Ran into a problem at work earlier this week where a host was on the wrong VLAN and wasn't able to communicate with the rest of the network. Figured out the problem after a minute and switched him to the correct VLAN and all was good.

However, while troubleshooting, I tried to ping the PC's default gateway, which is our multilayer switch, and didn't get a reply back.

So, the problem was Host A had the following IP configuration
IP: 10.1.5.55 (Should be in VLAN 5)

SM: 255.255.255.0

DG: 10.1.5.254

However, Host A was assigned to the VLAN 20. Our L3 switch routes all inter-VLAN traffic and is assigned a .254 address in all our VLANs, and all hosts point to the 254 address as its default gateway.

So, back to the example, when I issue a ping from Host A, who is on the wrong VLAN, to its default gateway of 10.1.5.254, nothing came back and I can't seem to figure out why (other than it was on the wrong VLAN)...and it's probably something really simple too.

Here's what I think should happen:
Host A pings its DG of 10.1.5.254, and there's no entry for it in its ARP table

Host A broadcast for the DG MAC address.

The 2950 tag the broadcast as VLAN 20 (incorrect VLAN) and sends it to the 6500

6500 receives the frame, and reply back with its IP address, and tag the frame for VLAN 20 (incorrect VLAN)

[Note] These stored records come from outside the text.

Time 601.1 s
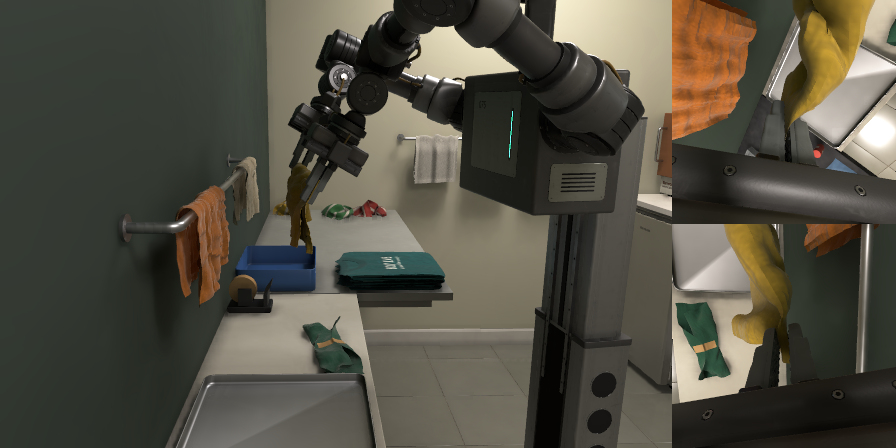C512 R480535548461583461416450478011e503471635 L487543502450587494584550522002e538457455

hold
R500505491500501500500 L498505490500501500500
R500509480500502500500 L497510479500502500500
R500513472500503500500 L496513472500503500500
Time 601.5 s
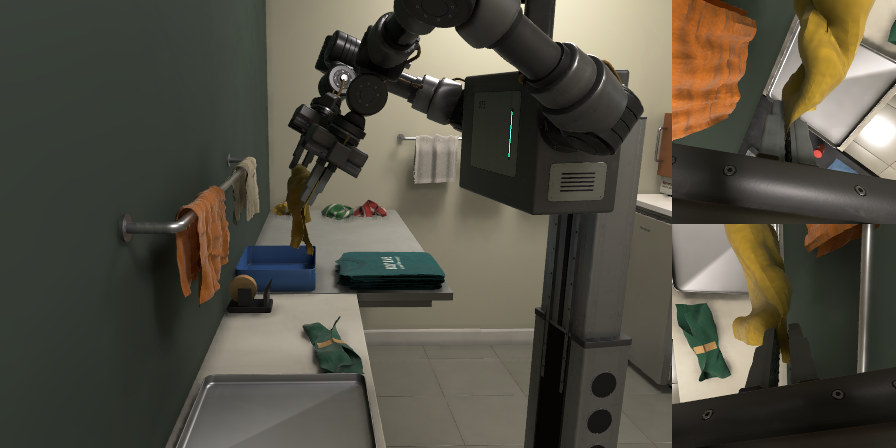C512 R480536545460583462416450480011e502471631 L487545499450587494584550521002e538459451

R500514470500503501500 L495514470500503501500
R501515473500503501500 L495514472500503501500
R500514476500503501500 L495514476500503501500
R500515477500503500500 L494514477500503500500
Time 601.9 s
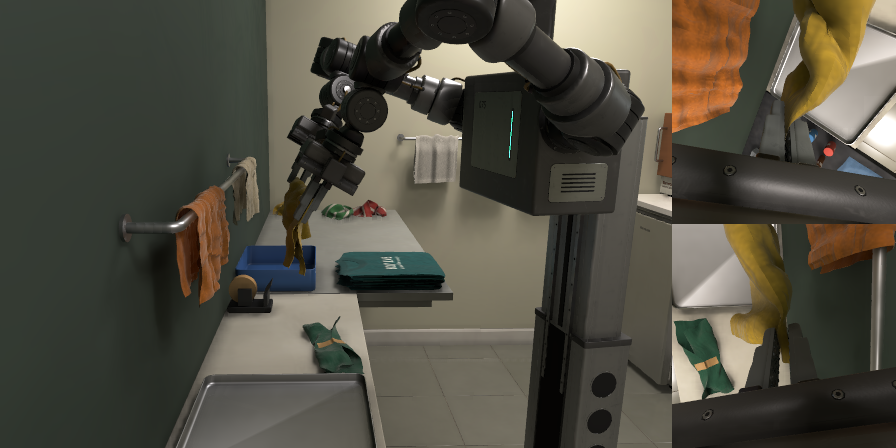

2950 receives the frame and strip off the VLAN header and forward it out to Host A

Where am I going wrong?

Host A's ARP broadcast will have been for the DG IP 10.1.5.254....However, as the the host was in VLAN 20, only this VLAN will have seen the broadcast. Therefore, the 6500 will not have answered the ARP for the IP 10.1.5.254 (even though physically, this IP resides on the 6500, it doens't exist within VLAN 20).

pham0329

danielno8 wrote: »

Therefore, the 6500 will not have answered the ARP for the IP 10.1.5.254 (even though physically, this IP resides on the 6500, it doens't exist within VLAN 20).

Can you expand on that? If the ARP request arrives at the 6500, which also has VLAN 20, why wouldn't it reply? What's the logic used when processing the frame?

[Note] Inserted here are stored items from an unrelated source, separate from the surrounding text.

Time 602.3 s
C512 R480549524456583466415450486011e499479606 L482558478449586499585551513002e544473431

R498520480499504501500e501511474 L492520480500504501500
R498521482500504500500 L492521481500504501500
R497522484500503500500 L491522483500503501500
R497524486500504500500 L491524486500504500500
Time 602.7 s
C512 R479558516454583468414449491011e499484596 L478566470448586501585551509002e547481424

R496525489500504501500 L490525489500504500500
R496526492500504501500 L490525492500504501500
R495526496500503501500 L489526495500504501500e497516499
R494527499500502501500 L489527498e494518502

Going by that logic, if I decided to assign the 10.1.5.254 address to the 6500 int vlan 3, it would respond to the ARP request?

Monkerz

Because VLAN 20 is a single broadcast domain. When you arp, you are saying, "Hey everyone who can hear me, who is 10.1.5.254?" Being that one interface, the VLAN interface, on the 6500 that is apart of VLAN 20 has an IP address other than 10.1.5.254 it disregards the packet.

danielno8

pham0329 wrote: »

Can you expand on that? If the ARP request arrives at the 6500, which also has VLAN 20, why wouldn't it reply? What's the logic used when processing the frame?

Going by that logic, if I decided to assign the 10.1.5.254 address to the 6500 int vlan 3, it would respond to the ARP request?

Someone else will have to give you the run down on the logic. All i can say is think of the VLAN interfaces as if they were physical interfaces. The ARP comes in on the VLAN interface, and it automatically disregards the ARP, as the address within the ARP (10.1.5.254) is not assigned to the VLAN 20 interface (10.1.20.254).

If your host was then also on VLAN 3, with the IP 10.1.5.x and subnet mask was correct, and VLAN 3 was trunked correctly across the links then yes, that would work.

pham0329

That makes sense. I was thinking of the 6500 as one device itself, rather than multiple vlan interface within.